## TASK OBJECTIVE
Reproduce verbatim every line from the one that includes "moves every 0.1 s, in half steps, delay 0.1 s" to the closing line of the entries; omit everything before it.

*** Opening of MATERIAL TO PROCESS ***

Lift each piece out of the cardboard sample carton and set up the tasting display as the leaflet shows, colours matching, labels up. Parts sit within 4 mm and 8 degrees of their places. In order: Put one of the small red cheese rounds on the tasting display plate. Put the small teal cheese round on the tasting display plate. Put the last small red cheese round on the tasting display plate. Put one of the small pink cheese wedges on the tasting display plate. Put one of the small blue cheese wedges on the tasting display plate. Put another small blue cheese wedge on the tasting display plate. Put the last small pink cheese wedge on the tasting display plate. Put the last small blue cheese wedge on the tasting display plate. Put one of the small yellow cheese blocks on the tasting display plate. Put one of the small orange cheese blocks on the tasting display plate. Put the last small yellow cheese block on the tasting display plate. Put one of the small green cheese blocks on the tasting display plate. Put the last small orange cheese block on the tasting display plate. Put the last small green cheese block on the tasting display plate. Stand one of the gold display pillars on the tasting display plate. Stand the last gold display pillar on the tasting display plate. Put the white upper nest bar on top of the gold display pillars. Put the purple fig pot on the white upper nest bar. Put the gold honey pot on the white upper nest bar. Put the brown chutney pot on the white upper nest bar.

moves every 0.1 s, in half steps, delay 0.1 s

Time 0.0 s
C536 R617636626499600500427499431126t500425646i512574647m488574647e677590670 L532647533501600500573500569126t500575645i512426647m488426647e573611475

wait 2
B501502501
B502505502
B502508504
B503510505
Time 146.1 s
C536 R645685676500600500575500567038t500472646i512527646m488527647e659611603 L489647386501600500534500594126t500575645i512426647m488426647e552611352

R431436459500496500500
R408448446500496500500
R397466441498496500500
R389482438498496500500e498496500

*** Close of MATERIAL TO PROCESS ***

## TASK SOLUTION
moves every 0.1 s, in half steps, delay 0.1 s

Time 0.0 s
C536 R617636626499600500427499431126t500425646i512574647m488574647e677590670 L532647533501600500573500569126t500575645i512426647m488426647e573611475

wait 2
B501502501
B502505502
B502508504
B503510505
Time 146.1 s
C536 R645685676500600500575500567038t500472646i512527646m488527647e659611603 L489647386501600500534500594126t500575645i512426647m488426647e552611352

R431436459500496500500
R408448446500496500500
R397466441498496500500
R389482438498496500500e498496500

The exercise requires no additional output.